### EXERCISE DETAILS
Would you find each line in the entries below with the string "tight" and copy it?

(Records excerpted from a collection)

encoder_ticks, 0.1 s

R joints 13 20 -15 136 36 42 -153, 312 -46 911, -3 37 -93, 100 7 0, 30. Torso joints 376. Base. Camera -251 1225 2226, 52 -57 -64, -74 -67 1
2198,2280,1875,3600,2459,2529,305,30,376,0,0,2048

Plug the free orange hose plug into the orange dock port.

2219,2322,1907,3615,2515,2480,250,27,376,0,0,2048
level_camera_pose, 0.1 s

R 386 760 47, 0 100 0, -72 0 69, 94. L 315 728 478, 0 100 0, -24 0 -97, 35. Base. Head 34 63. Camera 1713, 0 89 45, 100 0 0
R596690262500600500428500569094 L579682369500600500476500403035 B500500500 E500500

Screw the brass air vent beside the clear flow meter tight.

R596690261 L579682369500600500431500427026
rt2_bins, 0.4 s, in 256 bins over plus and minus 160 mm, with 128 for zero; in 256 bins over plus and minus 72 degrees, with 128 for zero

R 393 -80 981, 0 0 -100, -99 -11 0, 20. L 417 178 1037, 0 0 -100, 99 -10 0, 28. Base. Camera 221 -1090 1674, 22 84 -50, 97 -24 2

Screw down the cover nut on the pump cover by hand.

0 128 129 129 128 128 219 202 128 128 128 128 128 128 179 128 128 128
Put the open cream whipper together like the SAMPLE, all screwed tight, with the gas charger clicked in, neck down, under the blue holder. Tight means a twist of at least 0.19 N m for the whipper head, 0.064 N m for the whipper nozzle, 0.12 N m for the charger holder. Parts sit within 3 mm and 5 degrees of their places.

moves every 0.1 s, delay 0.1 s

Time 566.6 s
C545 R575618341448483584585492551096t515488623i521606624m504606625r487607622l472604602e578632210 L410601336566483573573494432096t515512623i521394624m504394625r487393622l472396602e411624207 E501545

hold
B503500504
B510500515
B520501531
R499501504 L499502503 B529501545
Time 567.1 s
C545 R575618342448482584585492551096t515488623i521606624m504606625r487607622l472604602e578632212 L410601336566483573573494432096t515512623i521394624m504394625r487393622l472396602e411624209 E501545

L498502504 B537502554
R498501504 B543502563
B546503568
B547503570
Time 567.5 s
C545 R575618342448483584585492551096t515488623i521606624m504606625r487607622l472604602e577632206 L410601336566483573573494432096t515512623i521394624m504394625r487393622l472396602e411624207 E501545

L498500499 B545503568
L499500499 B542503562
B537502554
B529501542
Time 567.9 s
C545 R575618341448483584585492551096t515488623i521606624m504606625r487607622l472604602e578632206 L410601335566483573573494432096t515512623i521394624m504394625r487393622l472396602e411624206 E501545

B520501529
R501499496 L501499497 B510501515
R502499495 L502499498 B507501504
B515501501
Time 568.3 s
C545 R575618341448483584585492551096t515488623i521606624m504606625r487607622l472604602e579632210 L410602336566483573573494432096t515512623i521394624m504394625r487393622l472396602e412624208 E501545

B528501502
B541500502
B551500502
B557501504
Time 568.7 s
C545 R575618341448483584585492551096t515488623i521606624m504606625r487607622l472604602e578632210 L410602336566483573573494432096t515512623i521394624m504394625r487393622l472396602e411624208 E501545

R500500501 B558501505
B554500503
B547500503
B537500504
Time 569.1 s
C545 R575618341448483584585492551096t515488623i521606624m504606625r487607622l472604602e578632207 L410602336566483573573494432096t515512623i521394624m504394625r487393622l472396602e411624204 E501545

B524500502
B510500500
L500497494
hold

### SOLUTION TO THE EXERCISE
Screw the brass air vent beside the clear flow meter tight.
Put the open cream whipper together like the SAMPLE, all screwed tight, with the gas charger clicked in, neck down, under the blue holder. Tight means a twist of at least 0.19 N m for the whipper head, 0.064 N m for the whipper nozzle, 0.12 N m for the charger holder. Parts sit within 3 mm and 5 degrees of their places.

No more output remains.